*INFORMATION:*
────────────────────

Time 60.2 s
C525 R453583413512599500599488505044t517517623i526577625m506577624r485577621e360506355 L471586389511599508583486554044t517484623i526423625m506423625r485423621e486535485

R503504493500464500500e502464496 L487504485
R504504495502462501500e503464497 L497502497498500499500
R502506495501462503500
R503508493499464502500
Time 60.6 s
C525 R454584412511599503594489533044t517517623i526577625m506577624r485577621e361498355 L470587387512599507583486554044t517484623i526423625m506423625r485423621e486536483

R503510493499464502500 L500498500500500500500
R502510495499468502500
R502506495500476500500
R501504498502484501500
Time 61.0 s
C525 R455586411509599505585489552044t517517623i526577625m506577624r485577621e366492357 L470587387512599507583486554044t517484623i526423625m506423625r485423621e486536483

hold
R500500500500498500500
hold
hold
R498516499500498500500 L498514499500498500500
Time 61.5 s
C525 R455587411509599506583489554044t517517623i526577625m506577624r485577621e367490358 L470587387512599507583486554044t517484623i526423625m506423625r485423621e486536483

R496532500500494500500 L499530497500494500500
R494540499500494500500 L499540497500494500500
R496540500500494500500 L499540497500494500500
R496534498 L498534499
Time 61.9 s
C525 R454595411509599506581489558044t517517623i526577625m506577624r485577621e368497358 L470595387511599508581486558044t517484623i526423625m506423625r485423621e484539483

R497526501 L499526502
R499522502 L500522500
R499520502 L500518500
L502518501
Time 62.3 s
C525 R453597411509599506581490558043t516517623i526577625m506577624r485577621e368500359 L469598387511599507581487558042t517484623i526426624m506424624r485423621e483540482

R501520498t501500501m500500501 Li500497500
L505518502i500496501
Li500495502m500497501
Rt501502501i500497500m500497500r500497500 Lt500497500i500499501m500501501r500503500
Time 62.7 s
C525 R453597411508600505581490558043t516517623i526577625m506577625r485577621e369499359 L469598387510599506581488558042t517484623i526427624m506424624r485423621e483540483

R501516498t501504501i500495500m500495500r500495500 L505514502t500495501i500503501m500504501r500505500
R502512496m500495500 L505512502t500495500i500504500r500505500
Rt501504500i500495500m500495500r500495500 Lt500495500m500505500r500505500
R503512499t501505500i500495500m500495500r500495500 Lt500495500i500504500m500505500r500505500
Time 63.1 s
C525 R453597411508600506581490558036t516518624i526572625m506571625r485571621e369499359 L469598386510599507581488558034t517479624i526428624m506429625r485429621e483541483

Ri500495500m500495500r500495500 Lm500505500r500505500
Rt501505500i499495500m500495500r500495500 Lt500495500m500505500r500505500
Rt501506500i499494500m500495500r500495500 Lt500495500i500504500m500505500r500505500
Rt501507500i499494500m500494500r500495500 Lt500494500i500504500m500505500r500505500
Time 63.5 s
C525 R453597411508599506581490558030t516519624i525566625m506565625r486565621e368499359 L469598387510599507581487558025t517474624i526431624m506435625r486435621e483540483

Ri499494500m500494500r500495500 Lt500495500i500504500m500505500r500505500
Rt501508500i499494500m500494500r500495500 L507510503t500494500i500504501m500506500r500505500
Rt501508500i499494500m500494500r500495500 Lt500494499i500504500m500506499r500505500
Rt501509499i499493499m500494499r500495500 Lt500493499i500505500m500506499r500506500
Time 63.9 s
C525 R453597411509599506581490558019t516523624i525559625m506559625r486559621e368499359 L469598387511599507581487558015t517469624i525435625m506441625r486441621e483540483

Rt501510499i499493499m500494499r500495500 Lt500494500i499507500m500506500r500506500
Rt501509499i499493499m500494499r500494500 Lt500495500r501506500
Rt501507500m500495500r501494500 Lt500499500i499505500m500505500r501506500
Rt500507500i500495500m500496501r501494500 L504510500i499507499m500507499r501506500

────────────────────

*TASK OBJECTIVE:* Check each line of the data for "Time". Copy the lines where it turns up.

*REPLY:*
Time 60.2 s
Time 60.6 s
Time 61.0 s
Time 61.5 s
Time 61.9 s
Time 62.3 s
Time 62.7 s
Time 63.1 s
Time 63.5 s
Time 63.9 s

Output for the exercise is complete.